Many people who loathe George W. Bush have adopted what Peter Wood describes as "ecstatic anger as a mode of political action." Anger often is, Wood says, "a spectacle to be witnessed by an appreciative audience, not an attempt to win over the uncommitted."


Wood, an anthropologist and author of "A Bee in the Mouth: Anger in America Now," says the new anger "often has the look-at-me character of performance art." His book is a convincing, hence depressing, explanation of "anger chic" — of why anger has become an all-purpose emotional stance. It has achieved prestige and become "a credential for group membership." As a result, "Americans have been flattening their emotional range into an angry monotone."

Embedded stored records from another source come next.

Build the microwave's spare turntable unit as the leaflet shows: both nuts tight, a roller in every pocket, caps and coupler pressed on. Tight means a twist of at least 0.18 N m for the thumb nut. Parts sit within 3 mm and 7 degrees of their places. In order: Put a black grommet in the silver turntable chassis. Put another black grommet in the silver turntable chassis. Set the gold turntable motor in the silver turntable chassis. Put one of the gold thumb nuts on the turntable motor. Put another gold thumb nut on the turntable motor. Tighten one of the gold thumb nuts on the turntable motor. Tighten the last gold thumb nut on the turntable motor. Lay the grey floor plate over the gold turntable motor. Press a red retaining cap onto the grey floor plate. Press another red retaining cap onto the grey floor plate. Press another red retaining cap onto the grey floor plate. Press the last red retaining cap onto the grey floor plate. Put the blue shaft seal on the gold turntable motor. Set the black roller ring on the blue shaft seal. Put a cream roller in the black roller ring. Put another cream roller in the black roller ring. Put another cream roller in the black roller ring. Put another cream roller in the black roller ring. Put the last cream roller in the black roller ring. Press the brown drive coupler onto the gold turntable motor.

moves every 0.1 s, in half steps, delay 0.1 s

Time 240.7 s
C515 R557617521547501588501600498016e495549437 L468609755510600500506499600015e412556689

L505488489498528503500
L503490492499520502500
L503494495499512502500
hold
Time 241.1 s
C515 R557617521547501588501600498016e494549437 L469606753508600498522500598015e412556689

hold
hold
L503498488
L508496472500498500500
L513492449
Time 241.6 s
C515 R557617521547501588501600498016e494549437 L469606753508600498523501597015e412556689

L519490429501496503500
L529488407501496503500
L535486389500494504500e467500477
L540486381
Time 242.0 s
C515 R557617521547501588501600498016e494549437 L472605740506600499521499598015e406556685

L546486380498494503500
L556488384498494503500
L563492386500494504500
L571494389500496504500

Wood notes that there is a "vagueness and elasticity of the grievances" that supposedly justify today's almost exuberant anger. And anger is more pervasive than merely political grievances would explain. Today's anger is a coping device for everyday life. It also is the defining attribute of an increasingly common personality type: the person who "unless he is angry, feels he is nothing at all."


That type, infatuated with anger, uses it to express identity. Anger as an expression of selfhood is its own vindication. Wood argues, however, that as anger becomes a gas polluting the social atmosphere, it becomes not a sign of personal uniqueness but of a herd impulse.


Once upon a time, Americans admired models of self-control, people such as George Washington and Jackie Robinson, who mastered their anger rather than relishing being mastered by it. America's fictional heroes could be angry, but theirs was a reluctant anger — Alan Ladd as the gunfighter in "Shane," Gary Cooper as the marshal in "High Noon." Today, however, proclaimed anger — the more vituperative the better — is regarded as a sign of good character and emotional vitality.


Perhaps this should not be surprising, now that Americans are inclined to elect presidents who advertise their emotions — "I feel your pain." As the late Mary McGrory wrote, Bill Clinton "is a child of his age; he believes more in the thrust-out lower lip than the stiff upper one."


The politics of disdain — e.g., Howard Dean's judgment that Republicans are "brain dead" and "a lot of them never made an honest living in their lives" — derails politics by defining opponents as beyond the reach of reason. The anger directed at Bush today, like that directed at Clinton during his presidency, luxuriates in its own vehemence.


Today, many people preen about their anger as a badge of authenticity: I snarl, therefore I am. Such people make one's blood boil.